“A arte de interrogar não é tão fácil como se pensa. É mais uma arte de mestres do que discípulos; é preciso já ter aprendido muitas coisas para saber perguntar o que não se sabe.” A frase abaixo que mostra uma interrogação, ainda que indireta, é:
- A)Sei o porquê de ele ter chegado atrasado;
Errada, porque "o porquê" funciona como substantivo e indica causa, não uma interrogação indireta.
- B)Vi quando o táxi capotou;
Errada, porque "quando o táxi capotou" apenas complementa o verbo "vi", sem valor interrogativo.
- C)Desconheço onde ele mora;
Certa, porque "onde ele mora" expressa uma pergunta indireta, introduzida por "desconheço".
- D)Vi como ela fez isso;
Errada, porque "como ela fez isso" é só o conteúdo observado pelo verbo "vi", não uma interrogação indireta.
- E)Queria conhecer todas as respostas.
Errada, porque traz desejo ou intenção, mas nenhuma estrutura interrogativa direta ou indireta.
Gabarito: C
A questão cobra a diferença entre interrogação direta e indireta. Na direta, a pergunta aparece com ponto de interrogação e costuma vir em ordem mais evidente: "Onde ele mora?". Na indireta, a frase continua tendo valor de pergunta, mas dentro de outra estrutura, geralmente com verbos como "saber", "perguntar", "desconhecer", "ignorar" etc., sem o tom interrogativo explícito. Aqui, a sacada é perceber que não basta haver palavra interrogativa. Ela precisa estar funcionando como núcleo de uma pergunta indireta.

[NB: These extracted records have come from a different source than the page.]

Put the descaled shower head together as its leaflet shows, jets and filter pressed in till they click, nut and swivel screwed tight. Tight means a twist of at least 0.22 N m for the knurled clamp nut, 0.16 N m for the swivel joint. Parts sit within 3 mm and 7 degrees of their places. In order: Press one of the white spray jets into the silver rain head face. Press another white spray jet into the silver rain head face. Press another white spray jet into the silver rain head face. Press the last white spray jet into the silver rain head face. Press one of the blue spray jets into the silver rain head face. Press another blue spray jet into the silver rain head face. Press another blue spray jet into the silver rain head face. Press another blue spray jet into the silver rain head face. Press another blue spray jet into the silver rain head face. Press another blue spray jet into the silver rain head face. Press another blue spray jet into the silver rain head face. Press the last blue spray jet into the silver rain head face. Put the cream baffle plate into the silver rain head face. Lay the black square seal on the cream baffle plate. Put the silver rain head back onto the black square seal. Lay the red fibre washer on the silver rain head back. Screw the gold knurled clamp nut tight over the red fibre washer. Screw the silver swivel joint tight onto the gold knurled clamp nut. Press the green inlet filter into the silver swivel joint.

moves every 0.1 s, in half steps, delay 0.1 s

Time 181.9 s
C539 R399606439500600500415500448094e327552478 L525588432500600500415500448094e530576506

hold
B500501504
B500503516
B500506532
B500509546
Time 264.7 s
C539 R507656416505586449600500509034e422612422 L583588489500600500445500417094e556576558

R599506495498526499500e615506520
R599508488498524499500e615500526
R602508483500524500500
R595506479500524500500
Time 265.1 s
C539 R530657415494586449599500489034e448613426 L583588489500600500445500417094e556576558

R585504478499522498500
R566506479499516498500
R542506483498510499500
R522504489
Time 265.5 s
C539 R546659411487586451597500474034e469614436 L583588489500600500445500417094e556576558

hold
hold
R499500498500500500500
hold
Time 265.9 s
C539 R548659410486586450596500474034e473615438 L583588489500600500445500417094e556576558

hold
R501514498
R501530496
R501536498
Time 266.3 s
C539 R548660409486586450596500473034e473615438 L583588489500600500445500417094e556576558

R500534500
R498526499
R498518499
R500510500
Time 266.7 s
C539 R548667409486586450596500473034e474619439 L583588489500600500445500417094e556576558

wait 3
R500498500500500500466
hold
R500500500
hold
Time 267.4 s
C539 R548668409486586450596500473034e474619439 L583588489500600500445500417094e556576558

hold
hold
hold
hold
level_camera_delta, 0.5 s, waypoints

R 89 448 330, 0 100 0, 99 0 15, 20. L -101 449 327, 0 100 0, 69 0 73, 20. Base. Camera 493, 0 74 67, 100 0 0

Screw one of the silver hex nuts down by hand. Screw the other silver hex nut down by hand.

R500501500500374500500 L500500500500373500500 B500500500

É isso que acontece em "Desconheço onde ele mora": o verbo "desconheço" introduz a ideia de não saber algo, e a oração "onde ele mora" é justamente o conteúdo interrogativo embutido na frase. Em linguagem de concurso, isso aparece muito como oração subordinada substantiva interrogativa indireta. É aquele tipo de construção que parece afirmação, mas por dentro está escondendo uma pergunta. A gramática tradicional e as descrições mais usadas em sintaxe escolar tratam essa oração assim: o sentido é interrogativo, embora a forma não seja de pergunta direta. Por isso o gabarito é a letra C. As outras alternativas trazem apenas informações ou complementos de verbos, sem verdadeira interrogação indireta. A banca gosta desse truque: você vê um pronome ou advérbio interrogativo e já acha que caiu na pergunta, mas é preciso olhar a função sintática e o sentido global da oração.